To allow God’s love to be lived out in and through us, we must cultivate the discipline of listening. Like our relationship with God, our human relationships require quiet time. It requires us to close our mouths and give our attention to the other person. Living and loving, in relation to God and to others, requires a listening ear.

It also suggests an ethic that is higher than cultural expectations. 1 John 3:13 says, “Don’t be surprised if the world hates you.” Think of how we are called to live. Deuteronomy 6:5 combined with Leviticus 19:18 created the ultimate purpose statement, “You shall love the LORD your God with all your heart, with all your soul, and with all your strength” and “You shall love your neighbour as yourself”. We know this in the New Testament as the “Golden Rule.”

In John 13:34-35, Jesus says, “A new commandment I give to you, that you love one another; as I have loved you, that you also love one another. By this all will know that you are my disciples, if you have love for one another”. This is something way beyond what we can do on our own.

Jesus went above and beyond in His Sermon on Mount. His teaching brought an ethical dimension of faith. We are to live as light and salt, to practice piety in secret, to love our enemies, and to pray for those who abuse us. If we love only those who love us, we have done nothing, for even the unbelievers do that. This makes our faith an extraordinary faith.

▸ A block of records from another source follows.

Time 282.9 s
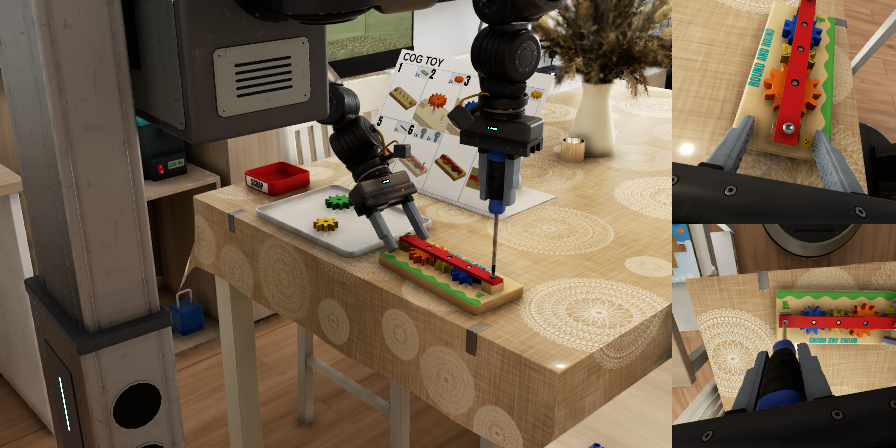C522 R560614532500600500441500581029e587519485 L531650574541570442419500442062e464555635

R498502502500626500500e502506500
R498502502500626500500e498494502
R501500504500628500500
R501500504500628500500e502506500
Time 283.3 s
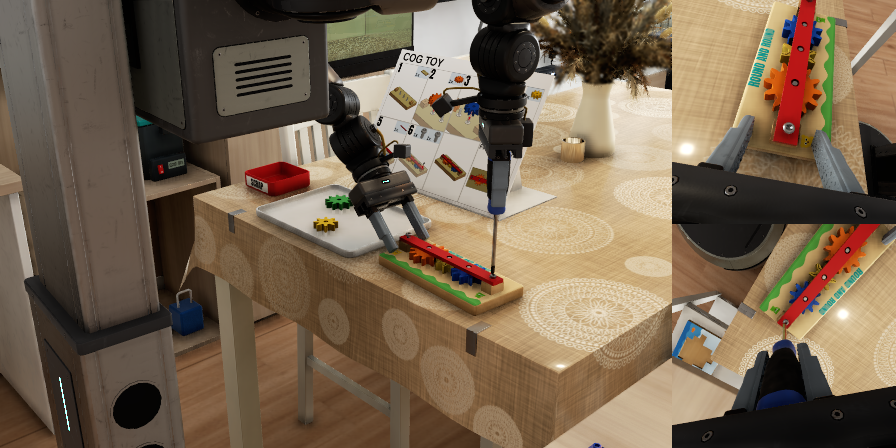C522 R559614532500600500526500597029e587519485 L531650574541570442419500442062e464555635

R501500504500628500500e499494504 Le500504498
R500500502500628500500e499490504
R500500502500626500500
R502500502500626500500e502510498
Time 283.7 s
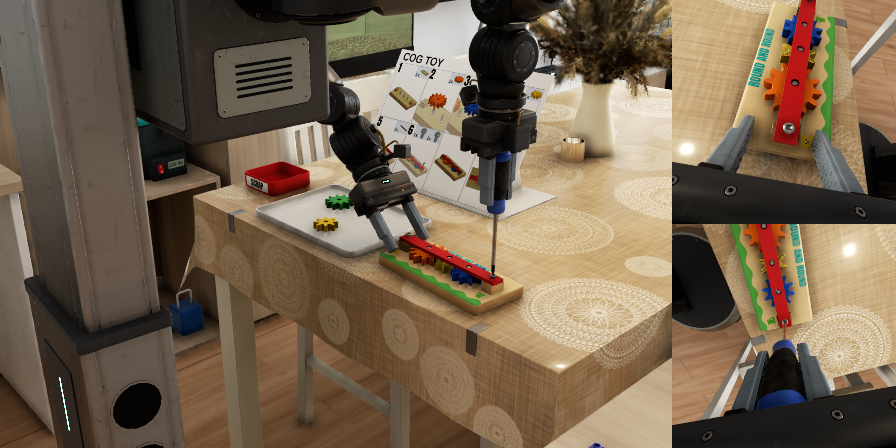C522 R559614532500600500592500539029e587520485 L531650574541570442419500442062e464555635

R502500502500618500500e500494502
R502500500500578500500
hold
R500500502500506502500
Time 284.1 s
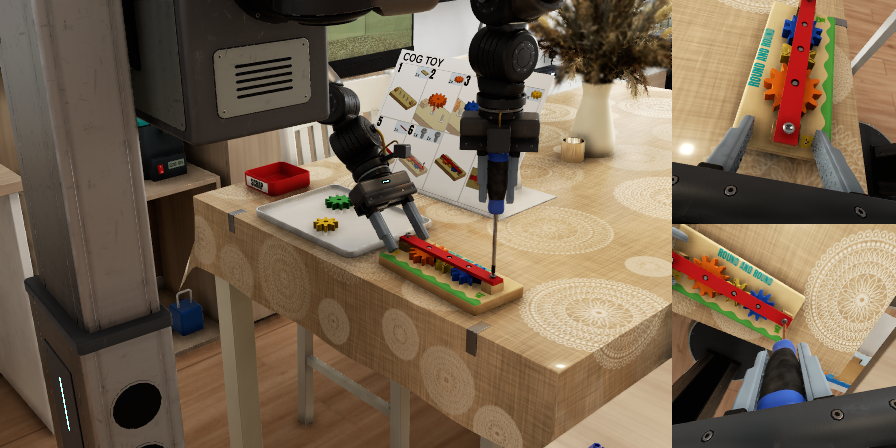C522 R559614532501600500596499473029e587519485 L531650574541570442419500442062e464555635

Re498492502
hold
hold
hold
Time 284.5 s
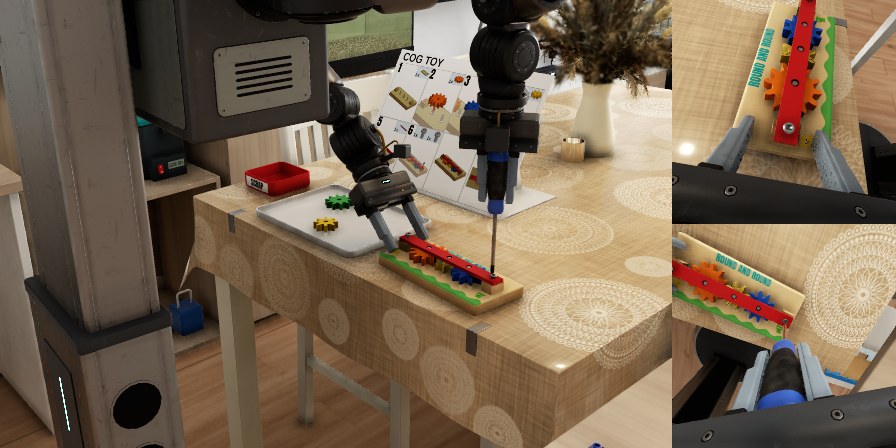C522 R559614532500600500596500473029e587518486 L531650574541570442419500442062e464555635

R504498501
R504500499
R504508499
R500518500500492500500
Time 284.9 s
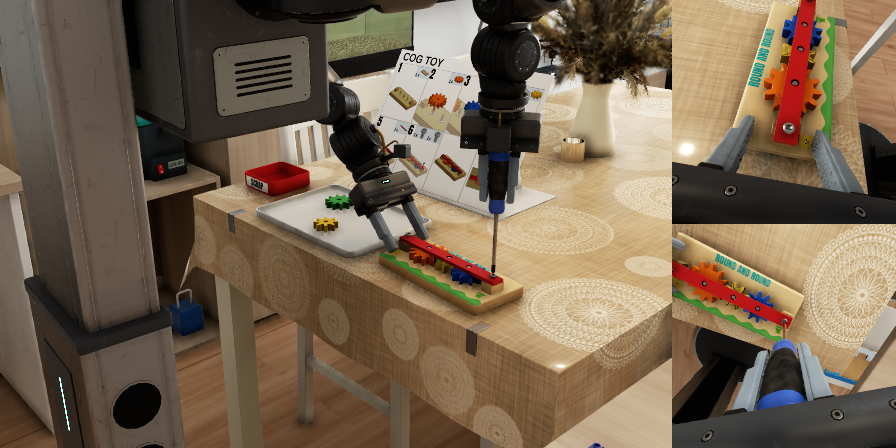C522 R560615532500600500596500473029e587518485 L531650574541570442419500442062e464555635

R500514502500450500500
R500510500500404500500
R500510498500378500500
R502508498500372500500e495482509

And so the world hates us because it can’t understand us. Love calls for faith not just talked about but lived out. This kind of love is lived out in every aspect of life. In family life, parents sacrificially give of themselves for their children; in friendships as we offer the best of ourselves for the good of others, and in prayer groups and service groups, we become thousands of points of light in a dark world.

We are also called to avoid the error of human pride. Again, John writes, “Do not be like Cain . . . his actions were evil.” This takes us back to Genesis 4 where division already existed. The first two brothers could not even worship together. The end result was tragic. Cain murdered his brother. The Hebrew word used in Genesis 4 for murdered means, “He cut his throat.”

Sadly, cut-throat Christianity happens all around us. John’s early community knew something of this as well. Notice, however, that John does not ignore the heresy within the group as a means of smoothing over the controversy. Instead, he asked that they “test the spirits.” Simply put, the test was this: Do these people profess Jesus Christ as God’s revelation to the world? If so, they could be family. If not, they were never a part of the community, and they “went out from us.” This is where we need to exercise caution here. We need to keep in mind the words of our Jesus when He said, “Be careful about removing the splinter from the eye of another when there is a log in your own.”

Lastly, we need to then follow Christ’s example. Jesus’ lived a sacrificial life. “Jesus Christ laid down his life for us.” As Christians, we know what not to do and we then should know what we should do. We must do what Jesus did. We are to “lay down our lives . . . and to love not only in word and tongue but in deed and in truth.”

There is a great deal at stake here. Eternity is in the balance, so we need to get it right. With Jesus Christ, there is love and forgiveness. His very identity as God’s unique Son, our personal Savior, places Him as the centrepiece of our faith.

He is our model, the example of living faith, whom we seek to follow. But even more, He is the eternal Lord of heaven and earth before whom we bow, adore, and obey. Genesis 4 says that Cain went out east of Eden to a lonely place, a place apart from God and apart from others. It was a loveless and lifeless place. It is where some choose to live even today. If that is where you are at, the move back to reconciliation is not far. It begins with repentance and moves to restoration. And Jesus Christ is the One who leads us there. “God is greater than our hearts, and he knows everything.”